Kündigungsgründe für Arbeitgeber: worauf kann eine Kündigung gestützt werden?

Ein Beitrag von Alexander Bredereck, Fachanwalt für Arbeitsrecht Berlin und Essen, und Maximilian Renger, wissenschaftlicher Mitarbeiter.

Kündigungsgründe für Arbeitgeber: worauf kann eine Kündigung gestützt werden?

Bei Kündigungsschutz ist Kündigungsgrund erforderlich: Findet das Kündigungsschutzgesetz Anwendung und genießt der Arbeitnehmer somit Kündigungsschutz, braucht der Arbeitgeber einen anerkannten Kündigungsgrund, wenn er diesen entlassen will. Er muss seinen Grund in der Kündigung selbst zwar in aller Regel nicht angeben. Kommt es jedoch in der Folge zum Kündigungsschutzprozess, weil der Arbeitnehmer gegen die Kündigung klagt, muss der Arbeitgeber dann seinen Grund ausführlich darlegen. Es gibt im Wesentlichen drei große Fallgruppen von anerkannten Kündigungsgründen.

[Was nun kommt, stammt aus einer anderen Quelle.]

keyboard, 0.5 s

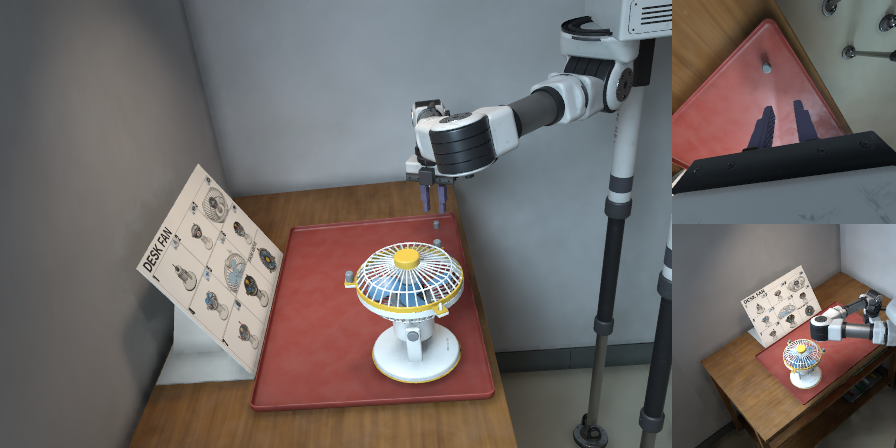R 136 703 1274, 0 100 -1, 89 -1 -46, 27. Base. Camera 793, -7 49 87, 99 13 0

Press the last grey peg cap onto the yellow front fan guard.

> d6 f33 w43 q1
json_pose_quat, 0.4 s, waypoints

Betriebsbedingte Kündigung: Eine betriebsbedingte Kündigung kommt in Betracht, wenn dringende betriebliche Gründe aus der Sphäre des Arbeitgebers eine Beendigung des Arbeitsverhältnisses erforderlich machen. Dazu zählen Stellenabbau, Abteilungsschließungen, Umstrukturierungen, Auftragsrückgang oder auch Umstellungen bzw. Einstellungen der Produktion. Liegt ein solcher Grund vor, erfolgt in aller Regel eine ordentliche Kündigung. Ausnahmsweise, wenn eine solche nämlich z. B. durch Tarifvertrag ausgeschlossen ist, kommt auch eine außerordentliche betriebsbedingte Kündigung in Betracht, dann mit einer sozialen Auslauffrist, die im Prinzip die Einhaltung der Kündigungsfrist ersetzt.

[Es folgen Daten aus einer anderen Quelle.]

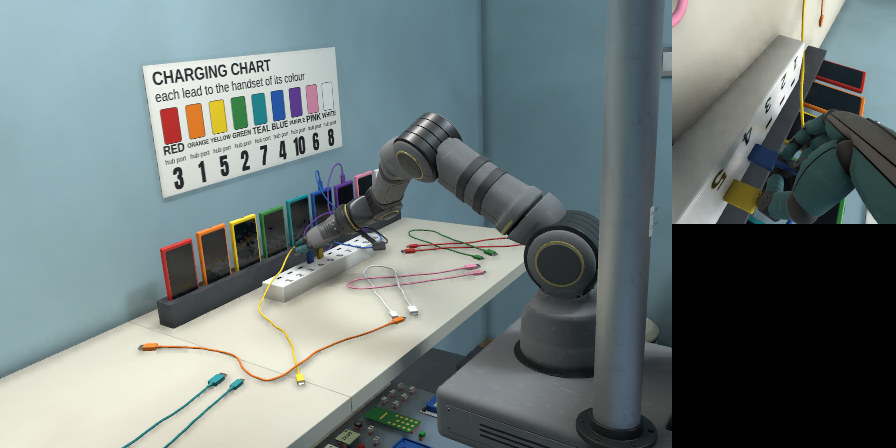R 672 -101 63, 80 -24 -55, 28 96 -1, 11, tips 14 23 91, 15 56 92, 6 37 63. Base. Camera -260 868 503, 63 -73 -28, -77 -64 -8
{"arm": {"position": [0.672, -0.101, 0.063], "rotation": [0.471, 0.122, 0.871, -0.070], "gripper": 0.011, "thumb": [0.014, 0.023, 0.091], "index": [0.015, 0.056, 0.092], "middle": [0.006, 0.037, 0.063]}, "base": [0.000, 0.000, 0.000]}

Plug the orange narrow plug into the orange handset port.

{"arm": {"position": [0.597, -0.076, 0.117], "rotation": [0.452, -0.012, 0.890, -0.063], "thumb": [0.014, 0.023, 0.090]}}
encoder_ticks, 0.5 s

Personenbedingte Kündigung: Die zweite große Fallgruppe an Kündigungsgründen stellt die sog. personenbedingte Kündigung dar. Hier wird die Kündigung auf Eigenschaften des Arbeitnehmers gestützt, auf die dieser keinen Einfluss hat. Dazu zählen etwa ein krankheitsbedingter Ausfall (krankheitsbedingte Kündigung) sowie auch der Verlust der Fahrerlaubnis bei Berufskraftfahrern. Bei der personenbedingten Kündigung ist in der Regel eine vorherige Abmahnung des Arbeitnehmers nicht erforderlich, da dieser auf den entsprechenden Kündigungsgrund gerade keinen Einfluss hat und ihn somit auch nicht abstellen kann.

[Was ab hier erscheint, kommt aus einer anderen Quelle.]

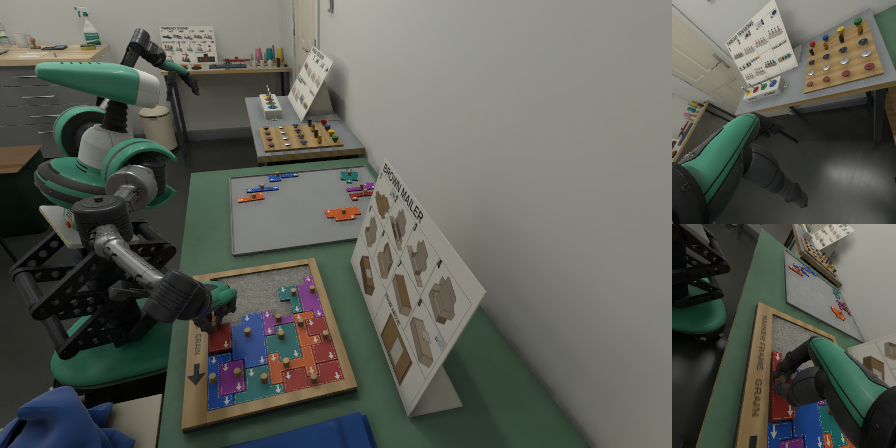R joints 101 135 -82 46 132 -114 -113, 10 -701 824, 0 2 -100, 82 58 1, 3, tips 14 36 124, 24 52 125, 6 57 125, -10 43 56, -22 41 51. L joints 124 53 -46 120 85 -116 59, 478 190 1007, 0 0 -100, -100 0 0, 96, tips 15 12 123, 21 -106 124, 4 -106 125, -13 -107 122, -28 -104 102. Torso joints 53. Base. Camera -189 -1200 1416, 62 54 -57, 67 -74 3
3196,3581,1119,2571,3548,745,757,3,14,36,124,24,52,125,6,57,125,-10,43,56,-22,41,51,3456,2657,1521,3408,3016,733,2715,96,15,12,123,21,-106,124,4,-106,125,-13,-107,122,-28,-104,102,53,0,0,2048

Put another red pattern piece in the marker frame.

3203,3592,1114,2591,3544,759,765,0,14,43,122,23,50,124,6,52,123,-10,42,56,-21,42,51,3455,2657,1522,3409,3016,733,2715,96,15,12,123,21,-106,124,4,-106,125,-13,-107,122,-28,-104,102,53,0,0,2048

Verhaltensbedingte Kündigung: Schließlich kommt eine Kündigung natürlich auch auf der Grundlage eines Verhaltens des Arbeitnehmers in Betracht, das vom Arbeitgeber beanstandet wird. Hier kommen alle möglichen Verstöße in Betracht, wie z. B. Verspätungen, unentschuldigtes Fehlen oder Straftaten zulasten des Arbeitgebers. Grundsätzlich müssen Arbeitgeber einen solchen Verhaltensverstoß des Arbeitnehmers zunächst abmahnen und können erst im Wiederholungsfall kündigen. Etwas anderes gilt bei besonders schwerwiegenden Pflichtverletzungen, bei denen es dem Arbeitgeber nicht zuzumuten ist, bis zum Ablauf der ordentlichen Kündigungsfrist am Arbeitsverhältnis festzuhalten. Dazu zählen insbesondere die genannten Straftaten zu seinen Lasten.

Kombination von Kündigungsgründen nicht zu empfehlen: Der Grund, auf den sich der Arbeitgeber bei seiner Kündigung stützen möchte, sollte zu einer der genannten Fallgruppen passen. Nicht zu empfehlen ist dagegen jedoch eine Kombination von verschiedenen Kündigungsgründen im Rahmen einer einzelnen Kündigung. Erfahrungsgemäß schmälert das die Glaubwürdigkeit des Arbeitgebers vor Gericht, da er so möglicherweise den Eindruck erweckt, den Arbeitnehmer unbedingt loswerden zu wollen, ohne wirklich einen stichhaltigen Grund dafür zu haben. Ratsam ist es deshalb, sich auf eine der genannten Kategorien festzulegen und den Grund dann (im Rahmen des Prozesses) möglichst überzeugend darzulegen.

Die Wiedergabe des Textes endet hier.